The Centre, in a recent report, has pointed out that unabated influx from Bangladesh had not only changed the demographic pattern alarmingly but also led to serious security threat both in terms of insurgency and subversive activities carried out by some pan-Islamic groups backed by Pakistan and international terrorists like Osama Bin Laden.

Sources said these fundamentalist groups had already set up their regional headquarters in Kathmandu and were using some cities like Delhi, Calcutta, Madras, Bombay, Siliguri, Dhaka and Chittagong as safe transit points.

They said these groups had been recruiting youths from both India and Bangladesh, giving them training and using them for carrying out subversive activities in the two countries.

The sources said a plan to blow up the United States consulates in Calcutta and Madras was unearthed with the arrest of at least four people from Calcutta, Siliguri and Delhi recently.

The Centre has also alerted the state governments following the recent recovery of timer devices in Madras. It is suspected that these explosives were supplied from either Bangladesh or Nepal through West Bengal.

Following the Centre's report on unabated infiltration and threat to the country's security, the election commission has directed the electoral officers of the eastern and north eastern states to take effective measures so that the infiltrators don't get themselves enrolled in the voters' lists.

''While the population is increasing by two per cent annually on an average in other parts of the country, the rate is as high as 20 per cent in some border areas of Assam, Tripura and West Bengal,'' the sources said.

The unabated influx from across the border has not only changed the demographic pattern in the border areas but also forced the bonafide citizens to move further interior.

A spokesman of the West Bengal state government said the authorities had already identified Siliguri, the two Dinajpur districts, Murshidabad, Nadia and South 24 Parganas as the main centres of clandestine activities of the ISI and ISI-sponsored fundamentalist groups.

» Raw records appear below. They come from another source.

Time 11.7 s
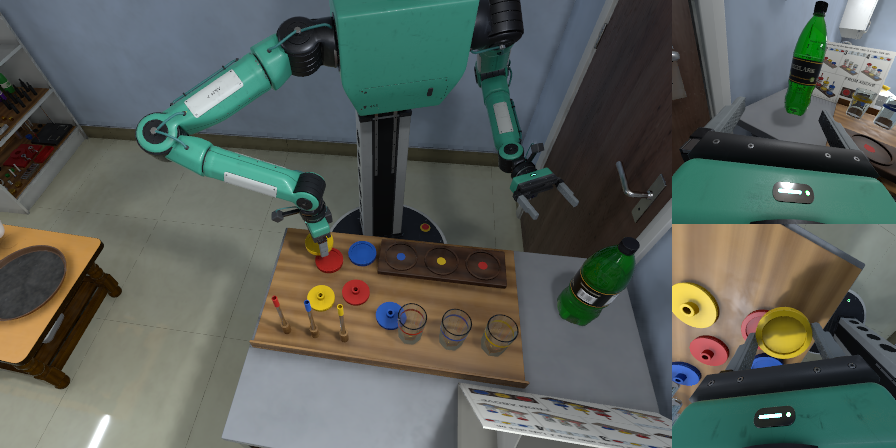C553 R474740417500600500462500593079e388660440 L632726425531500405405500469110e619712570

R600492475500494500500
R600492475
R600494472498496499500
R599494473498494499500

The state's chief electoral officer Jawhar Sircar said he had directed election officials not to accept ration cards as the only proof of citizenship, particularly in the border areas.

''The number of people who want to be included in the voters' lists has shot up by seven per cent in one year as against four per cent over two years during the last revision of the rolls in 1997,'' he said.

''Such an abnormal rise defies all logic even after taking into account the natural course of demographic changes,'' he observed.